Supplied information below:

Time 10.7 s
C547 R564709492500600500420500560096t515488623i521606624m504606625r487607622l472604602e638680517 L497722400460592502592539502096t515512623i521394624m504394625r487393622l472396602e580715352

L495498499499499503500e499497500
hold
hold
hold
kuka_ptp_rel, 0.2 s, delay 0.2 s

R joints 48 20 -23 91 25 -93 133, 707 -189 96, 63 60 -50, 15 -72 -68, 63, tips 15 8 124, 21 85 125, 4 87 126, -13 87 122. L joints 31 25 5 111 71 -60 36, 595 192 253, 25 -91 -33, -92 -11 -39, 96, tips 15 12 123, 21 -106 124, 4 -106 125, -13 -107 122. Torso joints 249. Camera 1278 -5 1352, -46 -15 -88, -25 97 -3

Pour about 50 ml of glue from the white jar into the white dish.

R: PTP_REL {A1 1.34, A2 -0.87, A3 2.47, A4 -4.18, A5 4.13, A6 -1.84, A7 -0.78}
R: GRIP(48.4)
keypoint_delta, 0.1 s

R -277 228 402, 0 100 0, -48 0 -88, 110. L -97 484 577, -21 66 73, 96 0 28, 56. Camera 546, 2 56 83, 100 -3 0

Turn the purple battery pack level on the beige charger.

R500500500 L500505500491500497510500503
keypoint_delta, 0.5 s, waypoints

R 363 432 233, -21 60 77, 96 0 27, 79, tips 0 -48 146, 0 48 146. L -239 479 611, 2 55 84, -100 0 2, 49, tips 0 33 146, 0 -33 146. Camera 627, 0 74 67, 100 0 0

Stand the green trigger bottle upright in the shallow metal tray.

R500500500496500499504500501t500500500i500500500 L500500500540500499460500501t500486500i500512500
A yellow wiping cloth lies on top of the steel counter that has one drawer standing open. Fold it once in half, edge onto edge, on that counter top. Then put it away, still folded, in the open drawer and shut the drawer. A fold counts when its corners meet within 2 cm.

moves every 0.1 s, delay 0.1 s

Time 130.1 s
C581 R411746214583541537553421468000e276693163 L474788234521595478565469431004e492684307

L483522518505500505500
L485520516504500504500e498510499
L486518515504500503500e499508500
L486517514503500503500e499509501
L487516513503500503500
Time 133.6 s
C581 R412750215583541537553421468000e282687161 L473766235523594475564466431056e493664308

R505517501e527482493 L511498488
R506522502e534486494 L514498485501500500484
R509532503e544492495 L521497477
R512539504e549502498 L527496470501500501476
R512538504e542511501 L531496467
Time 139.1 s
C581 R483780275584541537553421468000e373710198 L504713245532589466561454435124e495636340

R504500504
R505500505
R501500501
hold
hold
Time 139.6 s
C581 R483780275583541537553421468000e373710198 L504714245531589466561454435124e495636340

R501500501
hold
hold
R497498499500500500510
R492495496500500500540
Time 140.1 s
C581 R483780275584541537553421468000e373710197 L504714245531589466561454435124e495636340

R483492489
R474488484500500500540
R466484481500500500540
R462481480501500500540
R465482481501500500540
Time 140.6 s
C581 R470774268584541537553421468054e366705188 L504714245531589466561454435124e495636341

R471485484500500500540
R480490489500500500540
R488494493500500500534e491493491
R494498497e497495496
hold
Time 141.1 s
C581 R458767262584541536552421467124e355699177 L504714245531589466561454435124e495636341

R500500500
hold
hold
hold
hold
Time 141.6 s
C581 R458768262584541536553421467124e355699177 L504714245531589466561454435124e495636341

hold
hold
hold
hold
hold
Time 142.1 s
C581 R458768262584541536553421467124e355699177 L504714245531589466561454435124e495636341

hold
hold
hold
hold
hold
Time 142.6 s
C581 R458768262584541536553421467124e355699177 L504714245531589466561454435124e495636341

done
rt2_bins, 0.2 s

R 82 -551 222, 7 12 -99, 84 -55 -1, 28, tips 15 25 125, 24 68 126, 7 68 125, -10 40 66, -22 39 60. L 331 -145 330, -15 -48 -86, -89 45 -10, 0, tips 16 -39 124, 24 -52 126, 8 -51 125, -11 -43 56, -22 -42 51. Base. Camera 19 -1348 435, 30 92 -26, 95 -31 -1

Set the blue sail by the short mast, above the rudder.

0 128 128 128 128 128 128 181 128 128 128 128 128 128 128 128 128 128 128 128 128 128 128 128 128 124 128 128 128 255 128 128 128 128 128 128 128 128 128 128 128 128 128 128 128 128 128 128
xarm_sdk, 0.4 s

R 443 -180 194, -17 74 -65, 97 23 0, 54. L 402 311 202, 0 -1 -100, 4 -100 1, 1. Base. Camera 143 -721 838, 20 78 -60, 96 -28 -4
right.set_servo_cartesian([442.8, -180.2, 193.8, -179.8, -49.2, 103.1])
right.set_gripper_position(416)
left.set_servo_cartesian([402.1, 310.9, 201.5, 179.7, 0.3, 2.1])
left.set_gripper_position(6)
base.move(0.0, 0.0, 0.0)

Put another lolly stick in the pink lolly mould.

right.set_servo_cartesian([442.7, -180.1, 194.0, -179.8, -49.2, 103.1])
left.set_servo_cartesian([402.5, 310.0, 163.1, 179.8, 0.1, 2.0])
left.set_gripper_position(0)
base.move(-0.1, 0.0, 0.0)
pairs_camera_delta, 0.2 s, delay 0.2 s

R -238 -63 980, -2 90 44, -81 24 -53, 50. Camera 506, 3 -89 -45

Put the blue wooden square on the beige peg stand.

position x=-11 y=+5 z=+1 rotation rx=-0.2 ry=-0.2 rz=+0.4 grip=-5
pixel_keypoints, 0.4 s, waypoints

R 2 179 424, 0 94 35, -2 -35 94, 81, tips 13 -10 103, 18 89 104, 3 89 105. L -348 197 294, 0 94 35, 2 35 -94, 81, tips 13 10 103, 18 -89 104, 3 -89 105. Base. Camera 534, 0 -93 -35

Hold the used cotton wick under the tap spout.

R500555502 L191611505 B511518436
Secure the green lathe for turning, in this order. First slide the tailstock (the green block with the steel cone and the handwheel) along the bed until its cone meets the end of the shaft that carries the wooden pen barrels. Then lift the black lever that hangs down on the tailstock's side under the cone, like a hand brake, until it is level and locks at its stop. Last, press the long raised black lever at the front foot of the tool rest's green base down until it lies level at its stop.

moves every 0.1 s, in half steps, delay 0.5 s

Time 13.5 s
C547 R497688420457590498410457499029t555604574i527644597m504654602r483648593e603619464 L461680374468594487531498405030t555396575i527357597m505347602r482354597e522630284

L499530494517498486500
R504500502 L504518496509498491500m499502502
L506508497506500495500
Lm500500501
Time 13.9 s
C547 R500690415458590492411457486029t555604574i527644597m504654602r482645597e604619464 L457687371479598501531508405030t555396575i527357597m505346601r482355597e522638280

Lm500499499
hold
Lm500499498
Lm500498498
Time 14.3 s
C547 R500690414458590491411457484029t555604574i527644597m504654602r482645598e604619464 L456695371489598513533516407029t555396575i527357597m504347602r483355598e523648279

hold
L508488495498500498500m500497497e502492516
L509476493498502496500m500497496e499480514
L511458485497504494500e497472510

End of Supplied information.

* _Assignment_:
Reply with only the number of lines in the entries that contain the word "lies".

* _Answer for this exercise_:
2